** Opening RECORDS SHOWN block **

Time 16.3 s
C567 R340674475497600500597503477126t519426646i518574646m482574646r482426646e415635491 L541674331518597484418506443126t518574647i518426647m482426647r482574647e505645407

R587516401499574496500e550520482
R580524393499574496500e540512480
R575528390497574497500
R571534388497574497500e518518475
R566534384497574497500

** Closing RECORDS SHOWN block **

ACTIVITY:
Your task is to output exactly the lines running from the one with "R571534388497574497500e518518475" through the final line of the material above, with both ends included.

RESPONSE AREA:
R571534388497574497500e518518475
R566534384497574497500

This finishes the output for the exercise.